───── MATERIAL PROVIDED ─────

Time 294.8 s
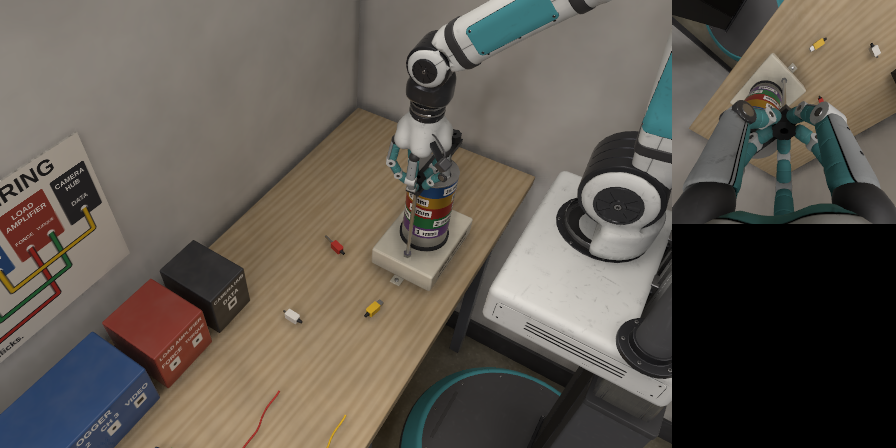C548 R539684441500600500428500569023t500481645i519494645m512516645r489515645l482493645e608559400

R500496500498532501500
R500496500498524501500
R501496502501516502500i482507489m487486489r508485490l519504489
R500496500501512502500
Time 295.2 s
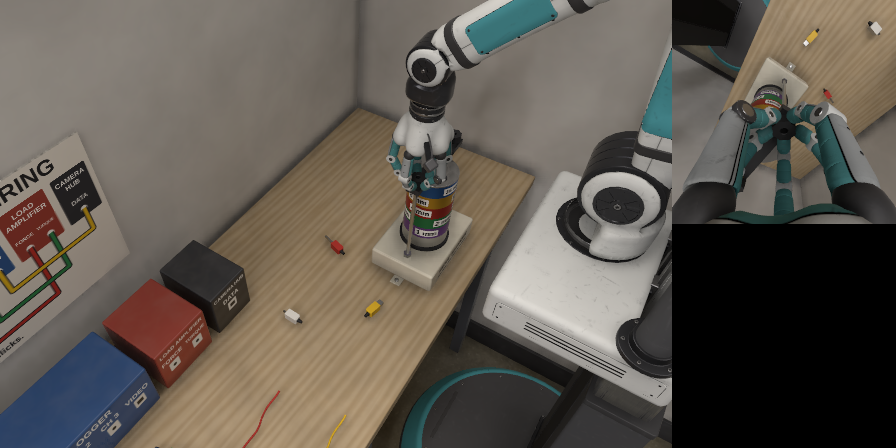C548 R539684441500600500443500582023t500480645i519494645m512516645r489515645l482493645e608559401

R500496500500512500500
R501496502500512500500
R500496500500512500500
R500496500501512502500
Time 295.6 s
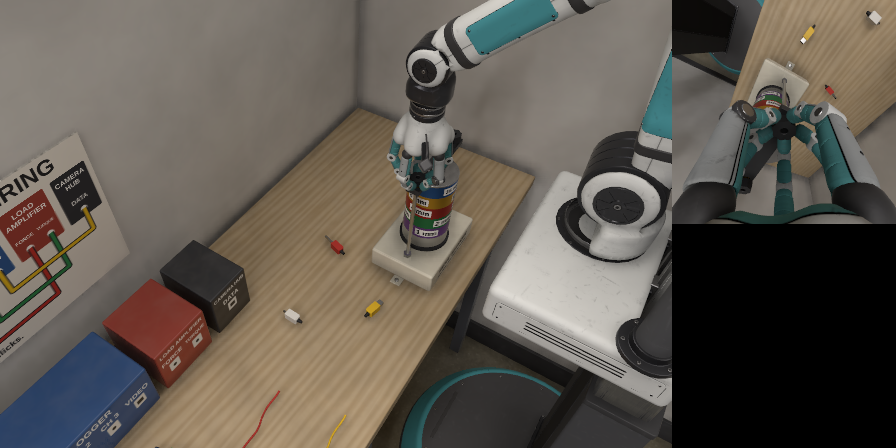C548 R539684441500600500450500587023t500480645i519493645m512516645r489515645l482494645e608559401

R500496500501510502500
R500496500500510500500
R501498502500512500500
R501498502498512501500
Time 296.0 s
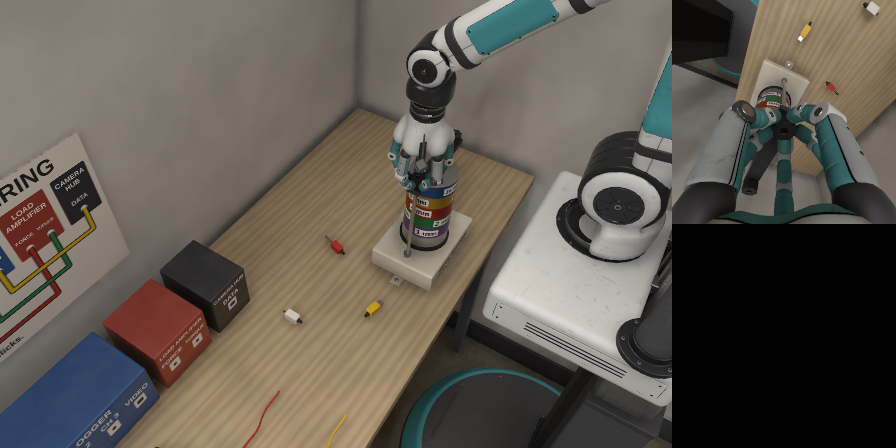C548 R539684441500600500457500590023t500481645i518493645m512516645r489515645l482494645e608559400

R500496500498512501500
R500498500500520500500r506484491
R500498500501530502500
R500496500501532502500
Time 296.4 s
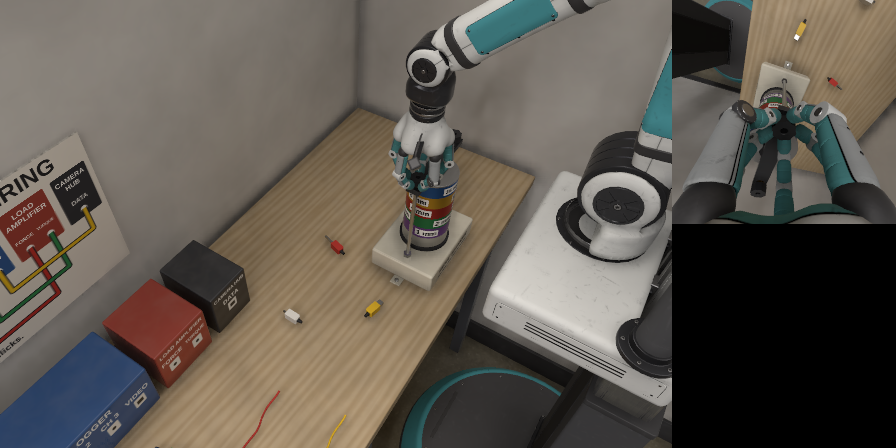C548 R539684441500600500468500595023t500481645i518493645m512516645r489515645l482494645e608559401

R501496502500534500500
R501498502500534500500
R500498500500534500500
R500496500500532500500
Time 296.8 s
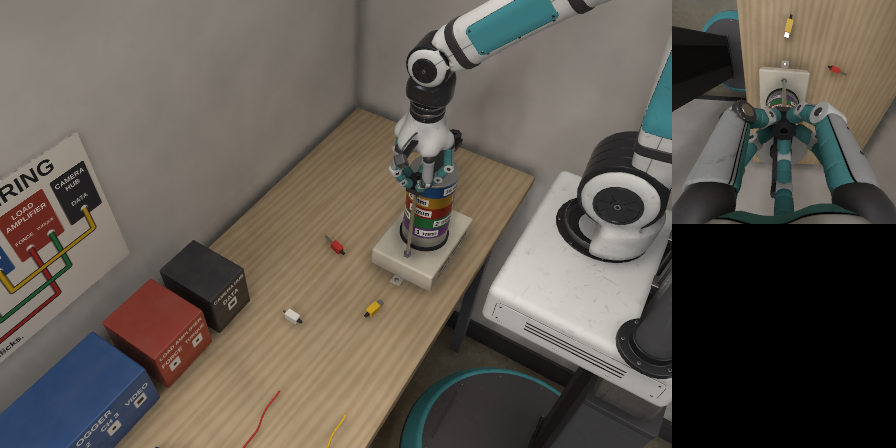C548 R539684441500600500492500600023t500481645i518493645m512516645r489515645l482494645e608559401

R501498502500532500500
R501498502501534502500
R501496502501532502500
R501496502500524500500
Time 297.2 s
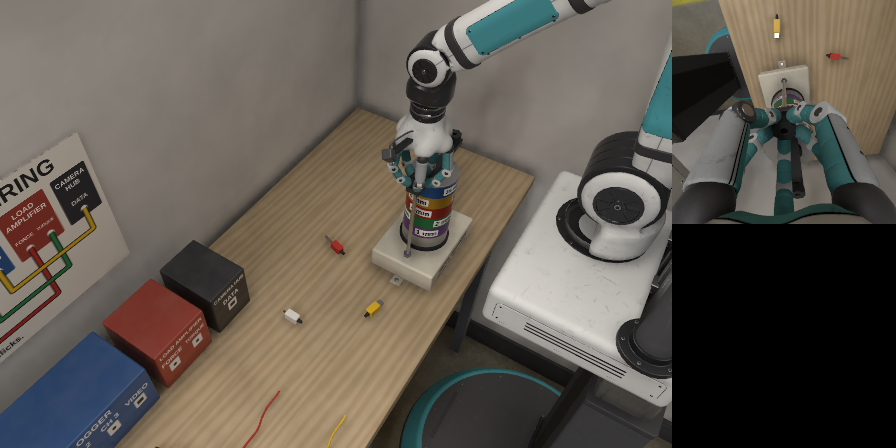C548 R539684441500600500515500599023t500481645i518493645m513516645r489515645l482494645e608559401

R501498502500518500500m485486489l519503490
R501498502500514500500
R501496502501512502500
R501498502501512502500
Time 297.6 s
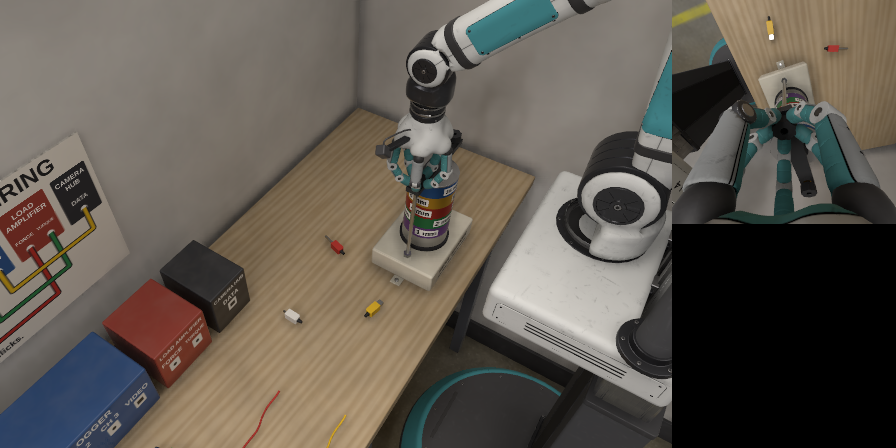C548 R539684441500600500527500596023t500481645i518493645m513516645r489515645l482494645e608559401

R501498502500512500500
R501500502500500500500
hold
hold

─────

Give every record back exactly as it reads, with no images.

Time 294.8 s
C548 R539684441500600500428500569023t500481645i519494645m512516645r489515645l482493645e608559400

R500496500498532501500
R500496500498524501500
R501496502501516502500i482507489m487486489r508485490l519504489
R500496500501512502500
Time 295.2 s
C548 R539684441500600500443500582023t500480645i519494645m512516645r489515645l482493645e608559401

R500496500500512500500
R501496502500512500500
R500496500500512500500
R500496500501512502500
Time 295.6 s
C548 R539684441500600500450500587023t500480645i519493645m512516645r489515645l482494645e608559401

R500496500501510502500
R500496500500510500500
R501498502500512500500
R501498502498512501500
Time 296.0 s
C548 R539684441500600500457500590023t500481645i518493645m512516645r489515645l482494645e608559400

R500496500498512501500
R500498500500520500500r506484491
R500498500501530502500
R500496500501532502500
Time 296.4 s
C548 R539684441500600500468500595023t500481645i518493645m512516645r489515645l482494645e608559401

R501496502500534500500
R501498502500534500500
R500498500500534500500
R500496500500532500500
Time 296.8 s
C548 R539684441500600500492500600023t500481645i518493645m512516645r489515645l482494645e608559401

R501498502500532500500
R501498502501534502500
R501496502501532502500
R501496502500524500500
Time 297.2 s
C548 R539684441500600500515500599023t500481645i518493645m513516645r489515645l482494645e608559401

R501498502500518500500m485486489l519503490
R501498502500514500500
R501496502501512502500
R501498502501512502500
Time 297.6 s
C548 R539684441500600500527500596023t500481645i518493645m513516645r489515645l482494645e608559401

R501498502500512500500
R501500502500500500500
hold
hold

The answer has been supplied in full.